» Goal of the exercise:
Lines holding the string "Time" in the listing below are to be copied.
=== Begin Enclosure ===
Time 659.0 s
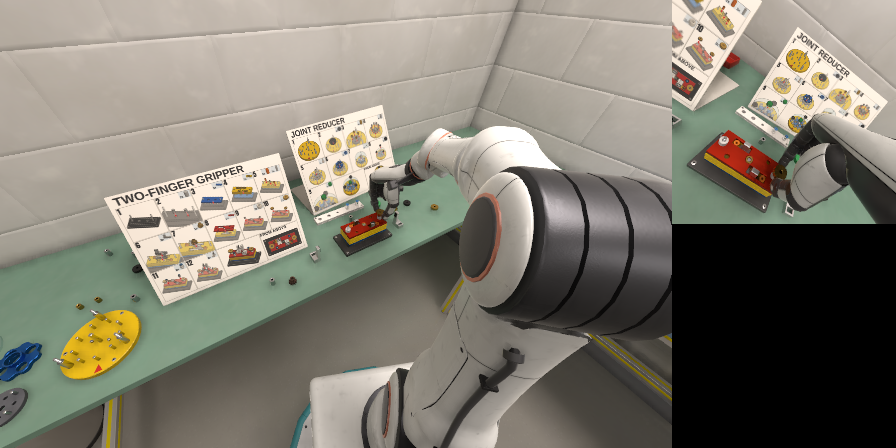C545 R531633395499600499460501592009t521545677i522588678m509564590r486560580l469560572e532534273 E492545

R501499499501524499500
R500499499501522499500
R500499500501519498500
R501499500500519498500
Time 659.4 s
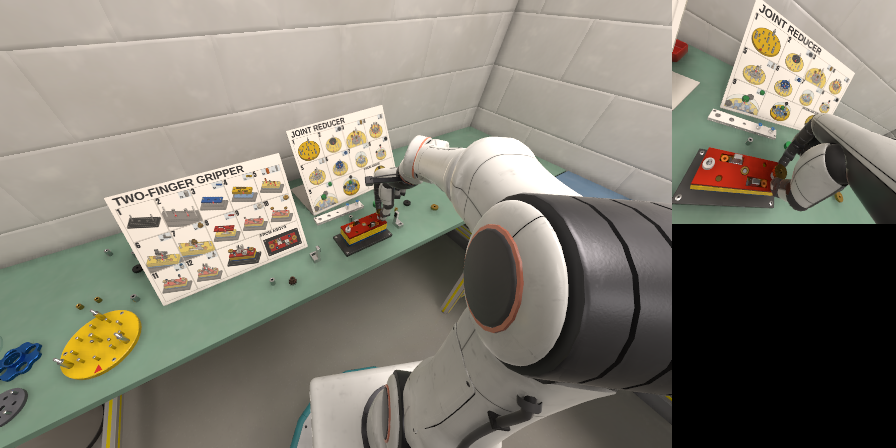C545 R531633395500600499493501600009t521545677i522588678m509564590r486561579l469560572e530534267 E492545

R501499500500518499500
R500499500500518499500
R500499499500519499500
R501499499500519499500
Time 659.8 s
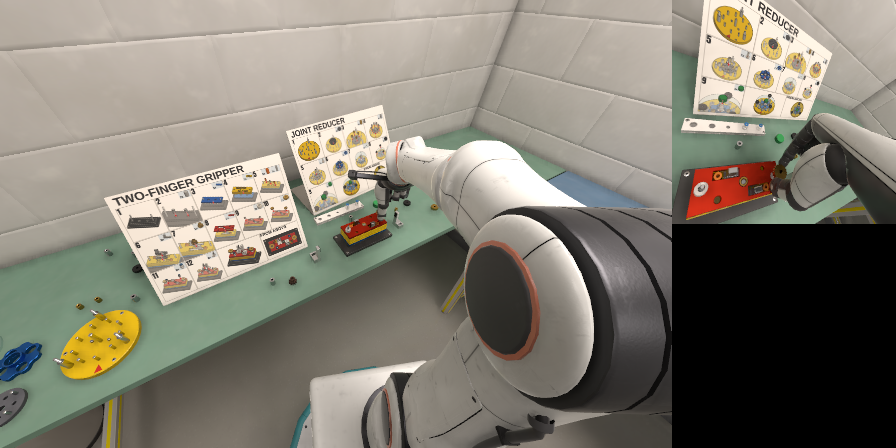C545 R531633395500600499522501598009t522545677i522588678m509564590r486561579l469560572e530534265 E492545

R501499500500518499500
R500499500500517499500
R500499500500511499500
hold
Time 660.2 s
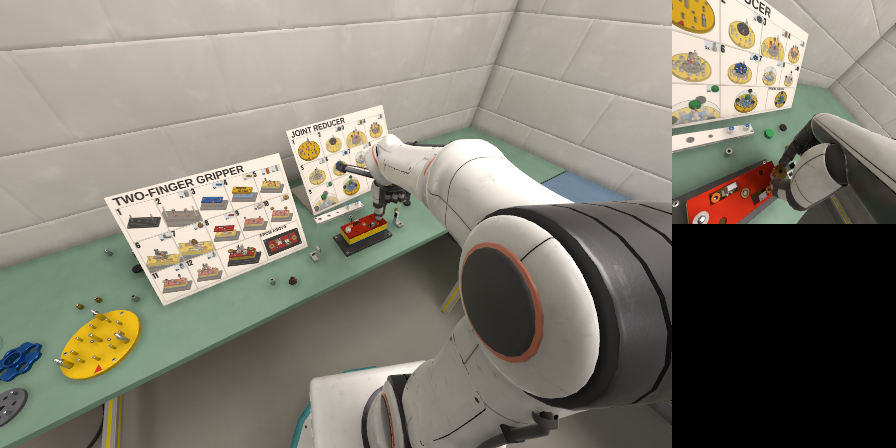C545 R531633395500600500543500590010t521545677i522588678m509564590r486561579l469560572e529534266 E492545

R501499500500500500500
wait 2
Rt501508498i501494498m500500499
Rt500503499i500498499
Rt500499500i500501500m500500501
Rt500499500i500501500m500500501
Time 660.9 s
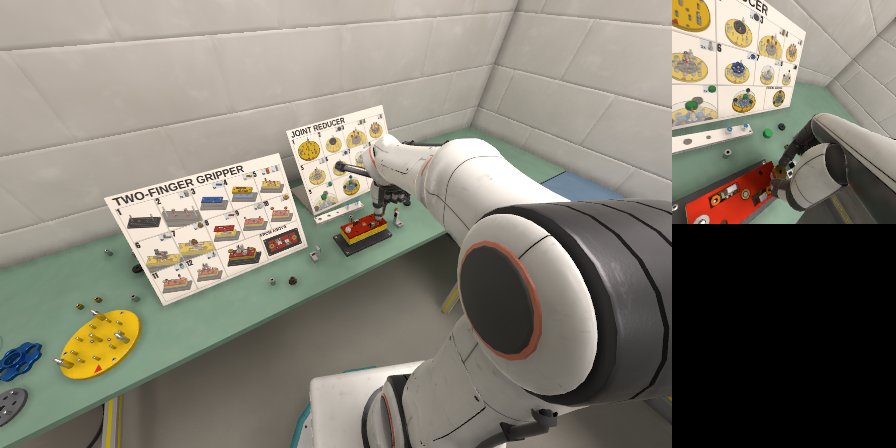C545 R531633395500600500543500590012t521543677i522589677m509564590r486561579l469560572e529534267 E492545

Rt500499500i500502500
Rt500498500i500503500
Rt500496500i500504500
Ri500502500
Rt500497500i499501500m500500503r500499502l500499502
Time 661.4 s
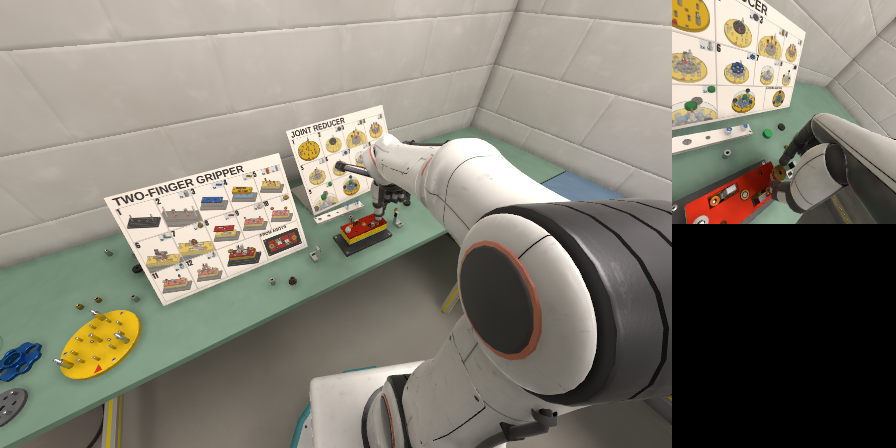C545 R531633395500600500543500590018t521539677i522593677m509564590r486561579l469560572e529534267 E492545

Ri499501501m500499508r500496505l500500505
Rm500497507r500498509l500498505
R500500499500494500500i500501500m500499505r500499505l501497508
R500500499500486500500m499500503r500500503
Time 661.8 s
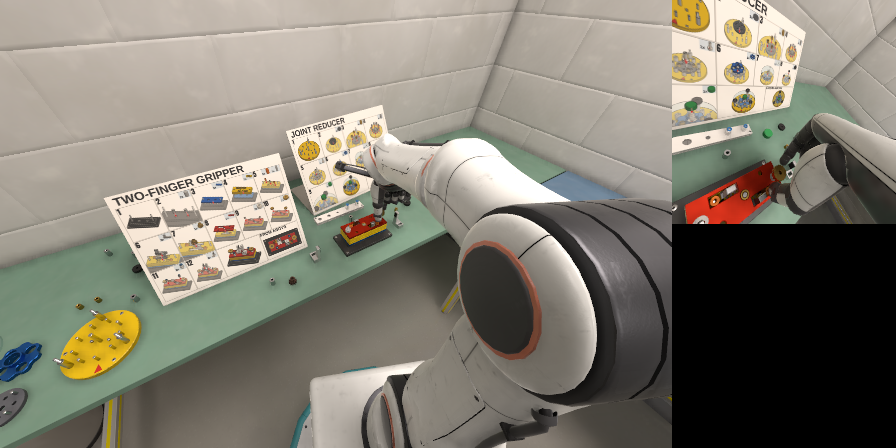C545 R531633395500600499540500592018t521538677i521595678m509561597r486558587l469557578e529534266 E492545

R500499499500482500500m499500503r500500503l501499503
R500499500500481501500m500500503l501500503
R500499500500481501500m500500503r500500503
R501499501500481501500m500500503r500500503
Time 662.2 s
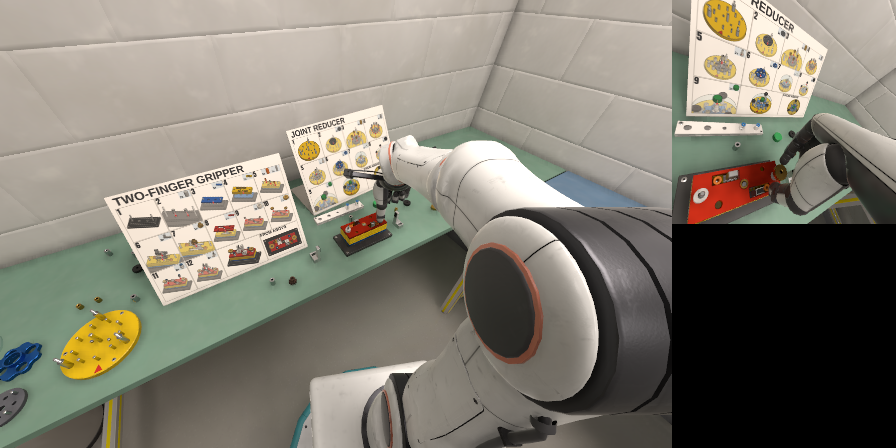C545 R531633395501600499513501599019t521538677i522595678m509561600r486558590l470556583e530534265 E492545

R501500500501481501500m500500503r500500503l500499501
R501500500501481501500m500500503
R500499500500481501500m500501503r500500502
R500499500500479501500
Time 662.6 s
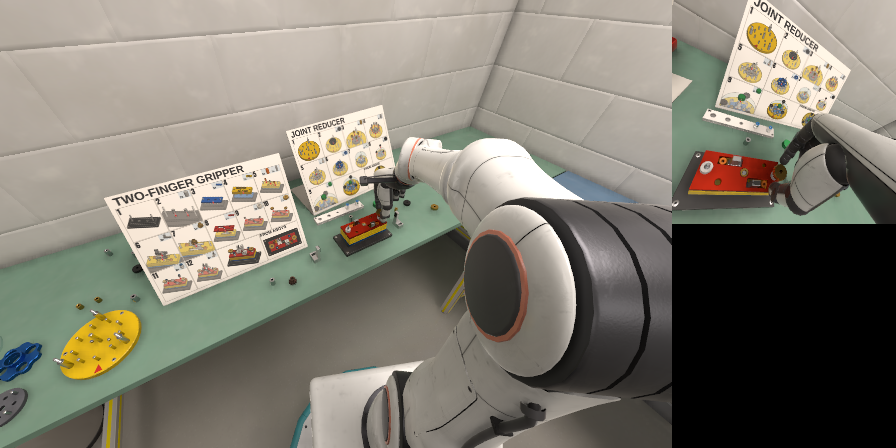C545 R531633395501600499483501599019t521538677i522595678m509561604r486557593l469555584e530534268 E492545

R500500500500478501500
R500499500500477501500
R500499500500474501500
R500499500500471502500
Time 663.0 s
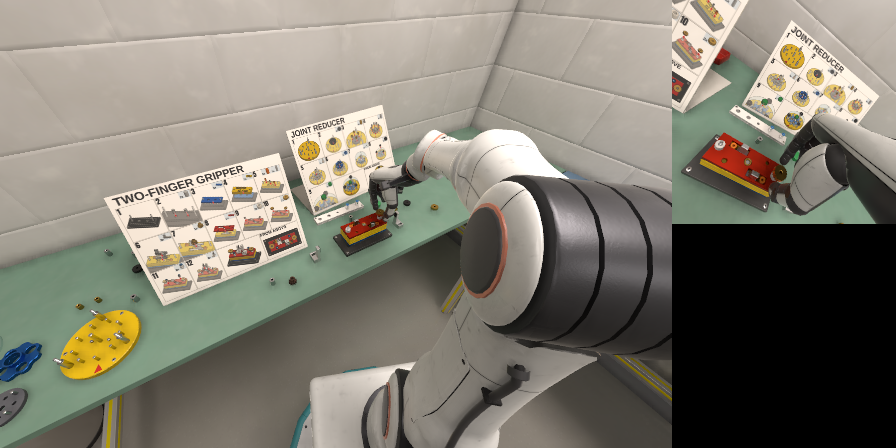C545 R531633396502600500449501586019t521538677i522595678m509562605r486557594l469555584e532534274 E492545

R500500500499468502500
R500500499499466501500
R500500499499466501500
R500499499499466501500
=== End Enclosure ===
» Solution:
Time 659.0 s
Time 659.4 s
Time 659.8 s
Time 660.2 s
Time 660.9 s
Time 661.4 s
Time 661.8 s
Time 662.2 s
Time 662.6 s
Time 663.0 s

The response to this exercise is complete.